The village of Kintaus was established in 1554 by three Savonian settlers named Heikki Simonen, Paavo Minkkinen and Mikko Marttinen. However, by 1561 all three had left the area, now inhabited by Pekka Honkonen, Niilo Honkonen, Juho Silvonen and Paavo Metsonen. By 1572, only Paavo Metsonen had remained in Kintaus, now accompanied by three new settlers named Niilo Pekkanen, Antti Räihä and Olli Tourunen. It was around this time when the farms of Kintaus acquired their later names, respectively Metsola, Pekkala, Räihä and Rautiala. Five new farms were established in the early 17th century: Veitsikkä and Vasikkala in 1607, Kytölä and another Veitsikkä in 1611, and one with an unknown name in 1617. Out of these farms, Metsola (Ahola), Rautiala, Vasikkala and Kytölä are located in modern Ylä-Kintaus.

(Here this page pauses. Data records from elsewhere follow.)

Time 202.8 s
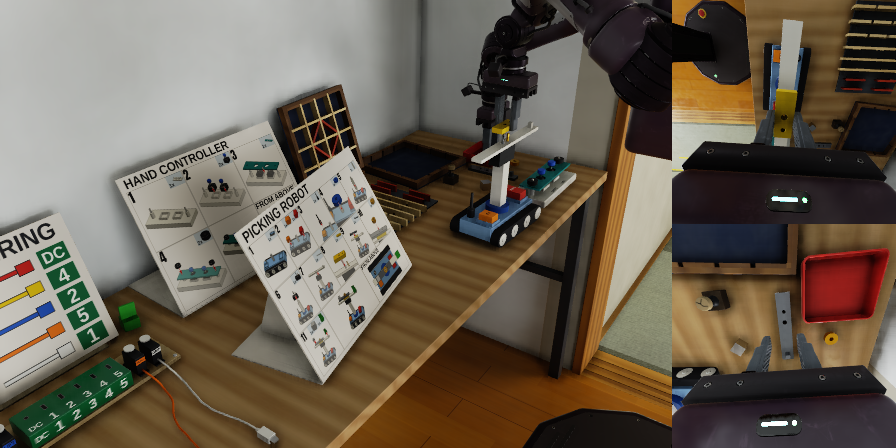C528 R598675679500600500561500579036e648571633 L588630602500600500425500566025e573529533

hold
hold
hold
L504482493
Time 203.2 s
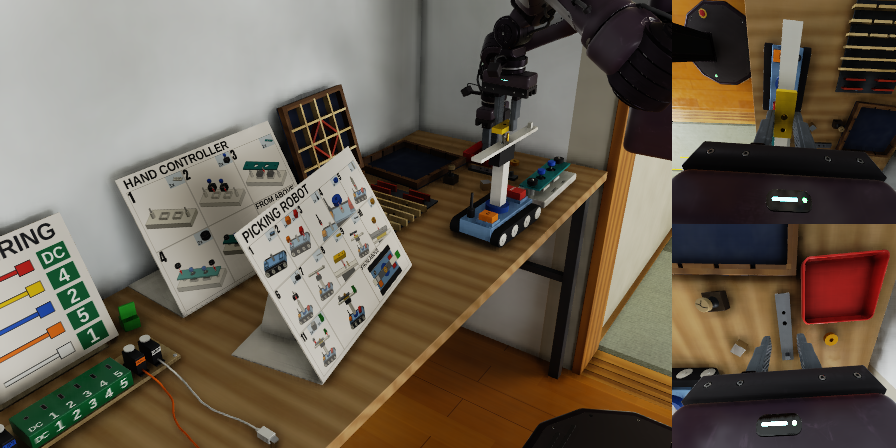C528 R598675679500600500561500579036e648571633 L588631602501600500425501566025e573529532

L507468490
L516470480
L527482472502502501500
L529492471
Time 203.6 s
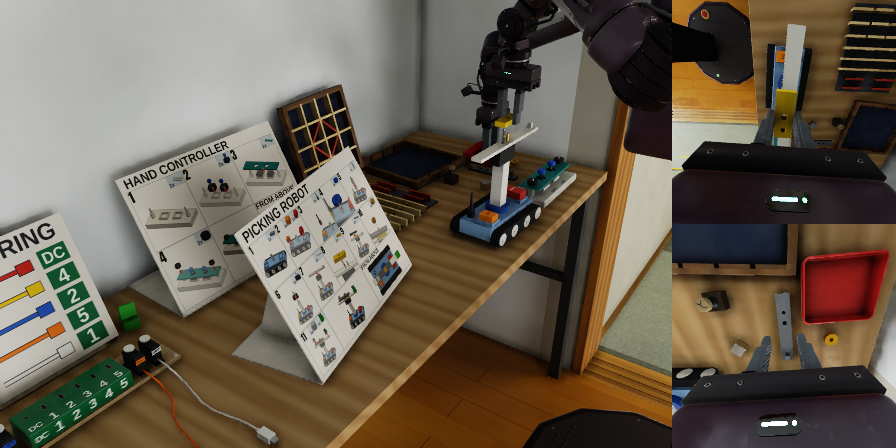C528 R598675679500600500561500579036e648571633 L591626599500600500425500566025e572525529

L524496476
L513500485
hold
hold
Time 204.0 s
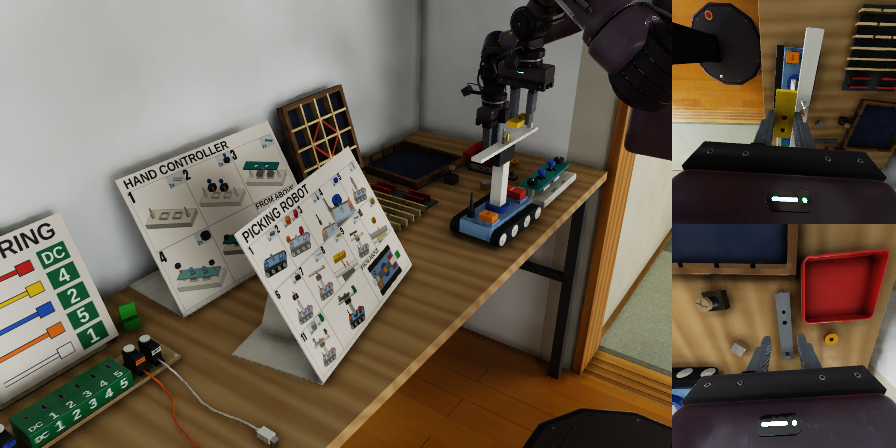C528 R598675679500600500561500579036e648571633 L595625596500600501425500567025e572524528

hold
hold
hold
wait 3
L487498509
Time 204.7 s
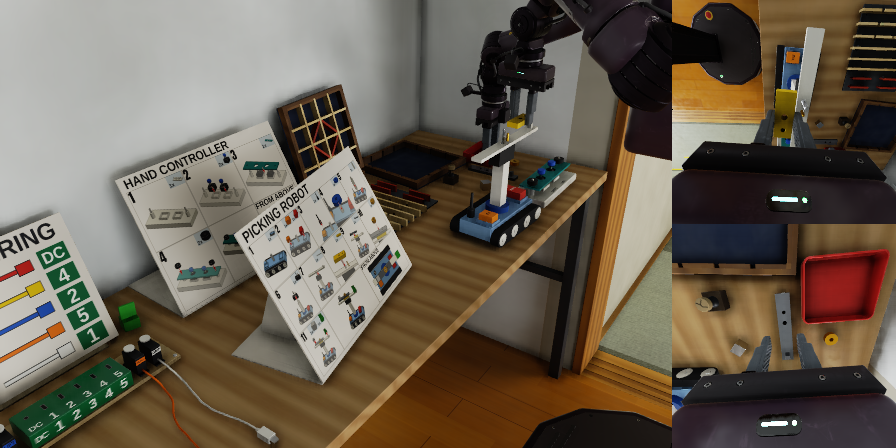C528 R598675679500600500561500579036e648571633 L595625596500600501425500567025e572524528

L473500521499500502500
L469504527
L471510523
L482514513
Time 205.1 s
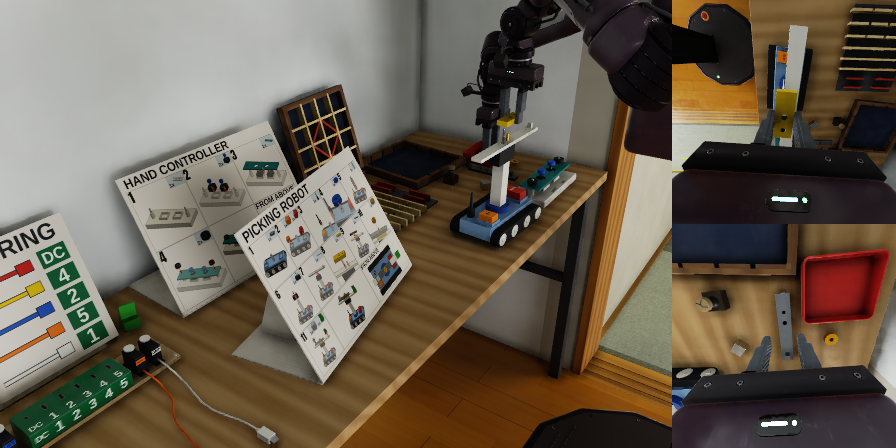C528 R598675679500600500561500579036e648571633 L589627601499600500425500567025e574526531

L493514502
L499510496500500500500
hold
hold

The amount of farms in Kintaus grew quickly during the 18th and 19th centuries, as old farms were divided and new ones were established on uninhabited lands during the Great Partition. By 1860, there were 29 independent farms and 45 tenant farms in the village.

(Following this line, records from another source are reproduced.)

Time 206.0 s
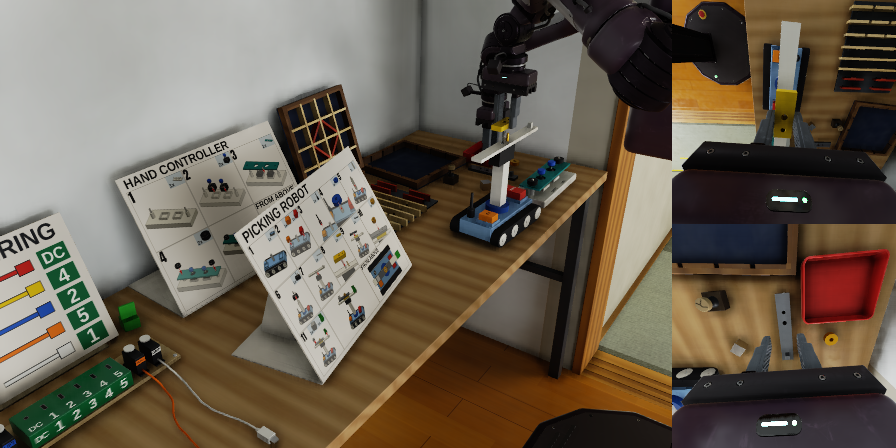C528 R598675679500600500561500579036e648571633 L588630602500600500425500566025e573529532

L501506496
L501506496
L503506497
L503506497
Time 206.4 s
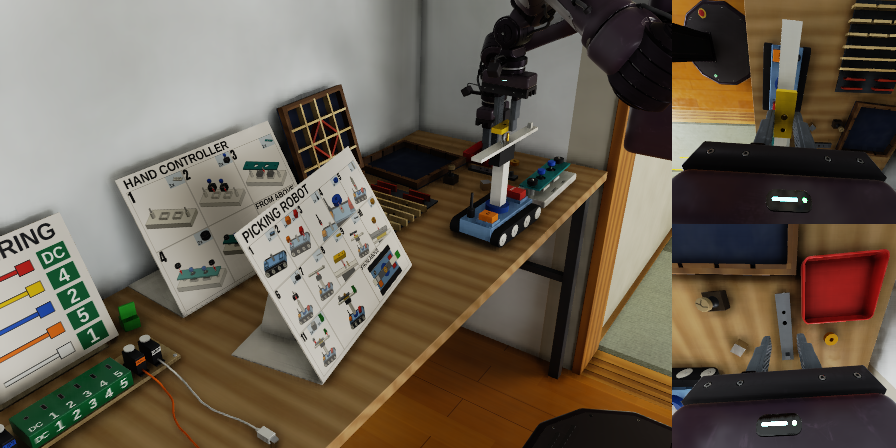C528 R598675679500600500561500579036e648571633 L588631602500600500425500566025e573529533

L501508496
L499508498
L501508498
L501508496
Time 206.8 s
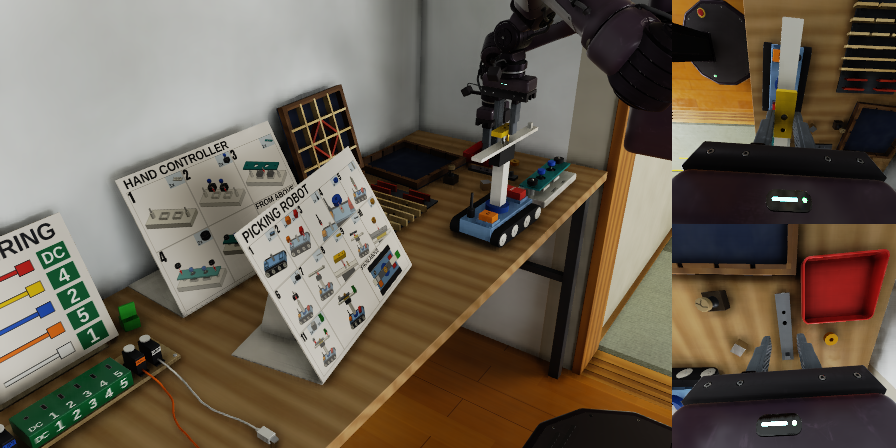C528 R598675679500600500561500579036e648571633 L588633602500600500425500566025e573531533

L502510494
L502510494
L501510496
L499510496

The Koskensaari ironworks were established in 1850 after Alexander Juslén, who had until then owned the Korkeakoski ironworks in Pielavesi, moved to Kintaus. Initially wrought iron was produced using local bog iron, but after the ironworks were modernized in 1876, pig iron imported from Sweden began to be used instead. Mechanical production of nails and horseshoes began in 1889. Around the same time, Koskensaari was expanded to include a sawmill and a tar factory.

After the Haapamäki–Jyväskylä railway was finished in 1897, a railway station was built in Kintaus. After the railway was rerouted in the 1920s, a new station accompanied by two houses for railway workers was built in 1926.

Production in Koskensaari became more focused on nails in the 1910s, with tar and wood products no longer being produced after the 1930s. Until 1963, Koskensaari was somewhat of a closed community, where jobs were largely inherited. At its peak, the factory employed some 120 people. The nail factory, now owned by Helsingin Rauta Oy, is still active as of 2026.

The construction of the Pekkala, Petäjäaho and Paloniemi residential areas began in 2003.

== Services ==
=== School ===
There is a school for grades 1–6 of peruskoulu in Kintaus, with approximately 100 students. The school shares its building with a daycare center, which are among the main employers in the village.

The first school of Kintaus (under the kansakoulu system) was established in 1891 at the Räihä farm. While the school was relocated to the village of Ylä-Kintaus in 1896, a new school was established soon after in 1898 by the owner of the Koskensaari factories. Initially private, the school was transferred to municipal ownership in 1911. Its original main building was finished in 1926 and expanded in 1967.

The municipality of Petäjävesi adopted the modern peruskoulu system in 1974. A new main building for the school was built in 2000 and expanded in 2011.

=== Private businesses ===
Other services in Kintaus include a snack bar with a convenience store, as well as various forestry services. Handicrafts and carpentry are also produced in the village.

== Notable buildings ==
There are four regionally significant built environments in Kintaus: the railway station, the area around the Koskensaari nail factory, the Niemelä farm and the Räihä farm.